Shrinking the DB causes massive fragmentation and unless done carefully and with planning is just going to cause the files to grow again. This will result in everything slowing down during the grow operations. I'll be willing to bet that your autogrow settings are also non-optimal.
If you absolutely insist on shrinking your log file (and have a good reason) then shrink the log alone, not the data file and don't touch the recovery model.
Take a look through this article - http://www.sqlservercentral.com/articles/64582/
Gail Shaw
Microsoft Certified Master: SQL Server, MVP, M.Sc (Comp Sci)

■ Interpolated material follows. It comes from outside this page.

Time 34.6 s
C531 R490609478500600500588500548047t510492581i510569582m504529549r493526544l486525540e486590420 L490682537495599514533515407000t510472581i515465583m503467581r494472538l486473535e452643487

SQL In The Wild: Discussions on DB performance with occasional diversions into recoverability
October 11, 2010 at 3:13 am
Great Help, Here after I wont change the Recovery Mode, But with in a week My LDF grow wtih 90 gb, But In our Datacenter given us only 120 Gb space for Database ,
I need to Shrink only LDF please provide me the Proper Log backup and shrink the LDF file scripts..
Many Thanks Sir .....
October 11, 2010 at 3:21 am
You're treating the symptoms, not the cause.
Don't focus on shrinking the log, focus on finding out why it's growing and resolving whatever that is. Start by checking the size of your log backups (you are doing regular log backups, right?) and seeing which ones are large.
As for proper log management, check the article that both Gianluca and I gave you.
Gail Shaw
Microsoft Certified Master: SQL Server, MVP, M.Sc (Comp Sci)
SQL In The Wild: Discussions on DB performance with occasional diversions into recoverability
October 11, 2010 at 3:23 am
Take more frequent log backup, this will prevent it from growing.
If you still want to shrink it, you can run DBCC SHRINKFILE('yourLDFfileNameGoesHere', 0). This will shrink the LDF file at its minimum possible size.
You should also check your file growth settings and eventually change it to fixed MB growth instead of percentage growth.
-- Gianluca Sartori
October 11, 2010 at 3:29 am
Gianluca Sartori (10/11/2010)
If you still want to shrink it, you can run DBCC SHRINKFILE('yourLDFfileNameGoesHere', 0). This will shrink the LDF file at its minimum possible size.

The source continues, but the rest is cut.